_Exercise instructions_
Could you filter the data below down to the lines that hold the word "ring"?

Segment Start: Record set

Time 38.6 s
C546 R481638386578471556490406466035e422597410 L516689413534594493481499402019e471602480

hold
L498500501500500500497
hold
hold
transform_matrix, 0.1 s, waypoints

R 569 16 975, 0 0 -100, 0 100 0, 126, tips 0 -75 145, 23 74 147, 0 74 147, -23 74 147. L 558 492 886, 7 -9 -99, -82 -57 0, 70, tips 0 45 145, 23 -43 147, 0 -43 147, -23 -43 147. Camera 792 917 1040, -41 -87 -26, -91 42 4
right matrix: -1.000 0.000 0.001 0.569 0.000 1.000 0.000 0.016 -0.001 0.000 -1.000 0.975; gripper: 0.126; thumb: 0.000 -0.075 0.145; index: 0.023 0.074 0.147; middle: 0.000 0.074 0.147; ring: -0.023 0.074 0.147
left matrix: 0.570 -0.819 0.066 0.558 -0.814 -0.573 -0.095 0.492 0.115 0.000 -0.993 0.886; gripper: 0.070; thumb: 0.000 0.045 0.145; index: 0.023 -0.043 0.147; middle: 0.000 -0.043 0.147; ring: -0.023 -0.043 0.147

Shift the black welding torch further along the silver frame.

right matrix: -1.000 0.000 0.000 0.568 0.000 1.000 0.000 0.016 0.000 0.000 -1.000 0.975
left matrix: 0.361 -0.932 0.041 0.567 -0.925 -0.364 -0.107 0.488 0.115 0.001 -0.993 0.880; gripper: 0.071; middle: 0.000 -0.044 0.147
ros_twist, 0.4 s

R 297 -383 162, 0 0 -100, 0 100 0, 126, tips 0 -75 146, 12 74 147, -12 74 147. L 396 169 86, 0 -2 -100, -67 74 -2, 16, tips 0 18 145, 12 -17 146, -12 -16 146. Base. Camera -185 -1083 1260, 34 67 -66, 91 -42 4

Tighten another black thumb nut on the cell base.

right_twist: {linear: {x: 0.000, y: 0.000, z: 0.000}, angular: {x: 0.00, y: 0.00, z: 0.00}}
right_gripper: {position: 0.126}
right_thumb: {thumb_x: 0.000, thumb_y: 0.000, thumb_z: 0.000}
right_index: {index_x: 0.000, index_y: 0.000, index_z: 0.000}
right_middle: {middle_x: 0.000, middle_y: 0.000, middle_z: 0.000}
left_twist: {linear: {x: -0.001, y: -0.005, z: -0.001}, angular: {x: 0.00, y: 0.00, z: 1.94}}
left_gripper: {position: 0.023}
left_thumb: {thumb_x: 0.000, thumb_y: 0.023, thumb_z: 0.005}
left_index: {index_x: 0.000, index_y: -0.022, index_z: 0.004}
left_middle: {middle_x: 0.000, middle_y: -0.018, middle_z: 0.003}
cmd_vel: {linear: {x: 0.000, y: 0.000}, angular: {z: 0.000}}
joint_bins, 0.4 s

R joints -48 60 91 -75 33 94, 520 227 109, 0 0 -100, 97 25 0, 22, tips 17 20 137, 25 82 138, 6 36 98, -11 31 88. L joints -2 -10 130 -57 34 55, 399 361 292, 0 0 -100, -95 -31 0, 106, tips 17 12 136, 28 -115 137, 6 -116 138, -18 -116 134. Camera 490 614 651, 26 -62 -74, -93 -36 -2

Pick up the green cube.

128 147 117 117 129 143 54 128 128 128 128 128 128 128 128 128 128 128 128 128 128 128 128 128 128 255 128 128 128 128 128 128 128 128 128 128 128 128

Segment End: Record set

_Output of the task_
right matrix: -1.000 0.000 0.001 0.569 0.000 1.000 0.000 0.016 -0.001 0.000 -1.000 0.975; gripper: 0.126; thumb: 0.000 -0.075 0.145; index: 0.023 0.074 0.147; middle: 0.000 0.074 0.147; ring: -0.023 0.074 0.147
left matrix: 0.570 -0.819 0.066 0.558 -0.814 -0.573 -0.095 0.492 0.115 0.000 -0.993 0.886; gripper: 0.070; thumb: 0.000 0.045 0.145; index: 0.023 -0.043 0.147; middle: 0.000 -0.043 0.147; ring: -0.023 -0.043 0.147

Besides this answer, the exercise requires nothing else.